Atomic group-commit: add a C-level batch-WAL primitive that writes all N entries under a single WAL frame with one fdatasync, so the group is all-or-nothing on disk (replaces the Python per-entry loop). Expose hm_wal_append_batch(...).
Isolation: stamp each WAL frame with a commit sequence number; range/FMI queries read up to the last committed seq, so in-flight frames are invisible (snapshot read). Minimal MVCC.
Keep the Python transaction() context manager API stable; it now calls the batch primitive.

Acceptance: concurrent reader never observes an uncommitted/rolled-back row; crash mid-commit leaves zero partial effect. Tests in tests/test_transactions.py. Effort: 1.5–2 wks.

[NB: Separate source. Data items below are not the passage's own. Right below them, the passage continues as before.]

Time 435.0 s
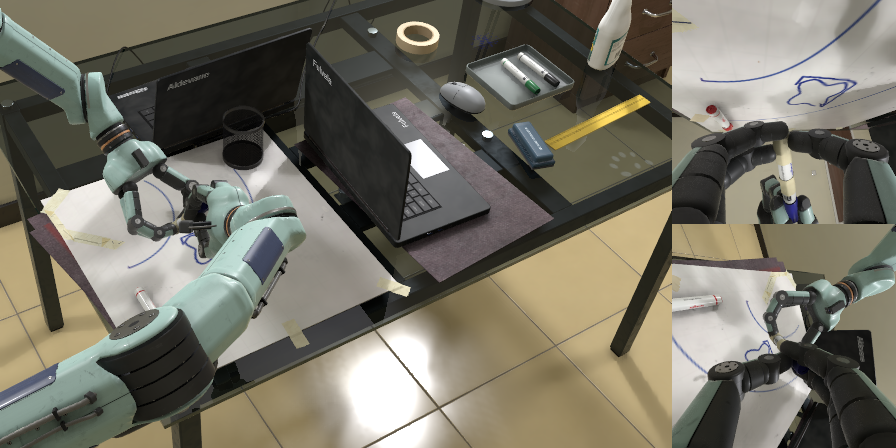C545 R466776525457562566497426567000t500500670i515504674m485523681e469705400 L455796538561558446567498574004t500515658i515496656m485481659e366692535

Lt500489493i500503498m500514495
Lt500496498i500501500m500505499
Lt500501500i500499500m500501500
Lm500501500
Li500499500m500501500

Risk: high — couples to P1.1; do them together.

P1.3 — Cursor pagination on read endpoints 🟠 scale

Where: _api.py query/hyperedge GETs (/v1/query, /v1/hyperedges), C hm_range_query.

Problem: results return in one shot → OOM on large sets (no limit/offset on range queries).

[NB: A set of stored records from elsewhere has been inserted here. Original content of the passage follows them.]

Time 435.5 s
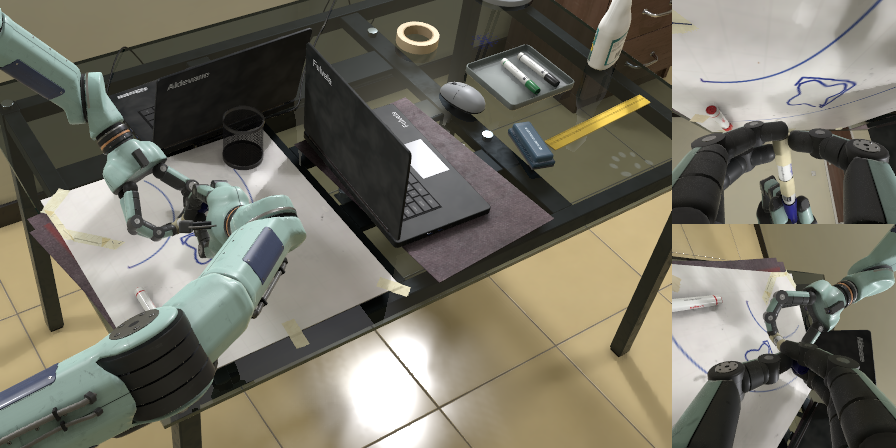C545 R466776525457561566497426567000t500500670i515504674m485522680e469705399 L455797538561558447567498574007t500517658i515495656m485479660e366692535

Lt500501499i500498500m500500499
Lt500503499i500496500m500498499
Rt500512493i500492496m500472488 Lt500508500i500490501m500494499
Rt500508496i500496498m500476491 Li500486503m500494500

Change: opaque cursor = (last_bucket_id, last_offset) encoded base64. Add limit (default 1000, max 10k) + cursor params; C range query resumes from the cursor instead of scanning from zero. Response carries next_cursor (null at end).

Acceptance: 1M-row table paginates in bounded memory; cursor round-trips. Effort: 1 wk. Risk: medium.

P1.4 — Query timeouts & cancellation 🟠 reliability

Where: _api.py query execution; C query loop.

Change: server-side deadline (HMDB_QUERY_TIMEOUT_MS, default 30s). C scan loop checks a deadline/cancel flag every K rows and returns a partial-with-timed_out=true or raises. Prevents a single pathological full-scan from blocking the write lock indefinitely.

Acceptance: a deliberately huge full-scan aborts at the deadline with 504. Effort: 0.5–1 wk. Risk: medium (touches the C hot loop).

P1.5 — Collapse 3 processes → 1 clean boundary 🟠 architecture

Where: server/_core/index.ts (spawns FastAPI + bridge), server/hypermesh_bridge.py.

Change: Node keeps only the web/tRPC + auth role and talks to one FastAPI over HTTP (HYPERMESH_API_URL). Delete the bridge (after P0.4 deprecation). Add a supervised health-check: if FastAPI is unreachable, tRPC returns a clean 503 with a “backend starting” state instead of opaque 502s. Document the two-process topology (web + db-api) as the supported deployment.

Acceptance: one node + one python process; bridge gone; FastAPI-down → graceful 503. Effort: 1 wk. Risk: medium.

P1.6 — SDK to 1.0 (the front door) 🟢 adoption

Where: sdk-ts/src/ — strongest existing surface (typed, zero-dep).

Change: full type coverage for connectors/analytics/virtual (currently partial); retry + backoff with idempotency awareness; semver 1.0 + CHANGELOG; quickstart README (“install → create table → insert → query in 10 lines”); publish pipeline.

Acceptance: 1.0 published, npm i quickstart runs end-to-end against a local server. Effort: 1 wk. Risk: low.

P1.7 — CI/CD + automated backups 🟠 ops

Where: new .github/workflows/ci.yml; docker-compose*.yml; _cli.py backup (539-619).

Change:

CI: pytest (incl. new injection/crash/txn suites), tsc, vitest, docker build, a dependency/secret scan. Block merge on red.
Backups: a sidecar/cron that runs hmdb backup on a schedule to a configured target (S3/GCS), with restore-verification in CI (backup → restore → integrity check).

Acceptance: PRs run CI green-gated; nightly backup artifact produced and test-restored. Effort: 1 wk. Risk: low.

Sequencing / dependencies

Phase 0 ships first, independently (days).
P1.1 + P1.2 are joined (durability + atomic commit share the WAL changes) — do as one ~3–4 wk workstream, behind the fault-injection suite.
P1.3/P1.4 parallelizable after P1.1 lands (they touch the C query path; coordinate merges).
P1.5/P1.6/P1.7 are independent and can run in parallel by a second person.

Explicit non-goals for Phases 0–1

No Snowflake/Postgres Virtual backend; Virtual stays DuckDB + “experimental.”
No new AI surface; SNN/RAG stay as-is, labeled experimental.
No new Mayo/JAMA ML claims beyond the honest reframe in P0.5.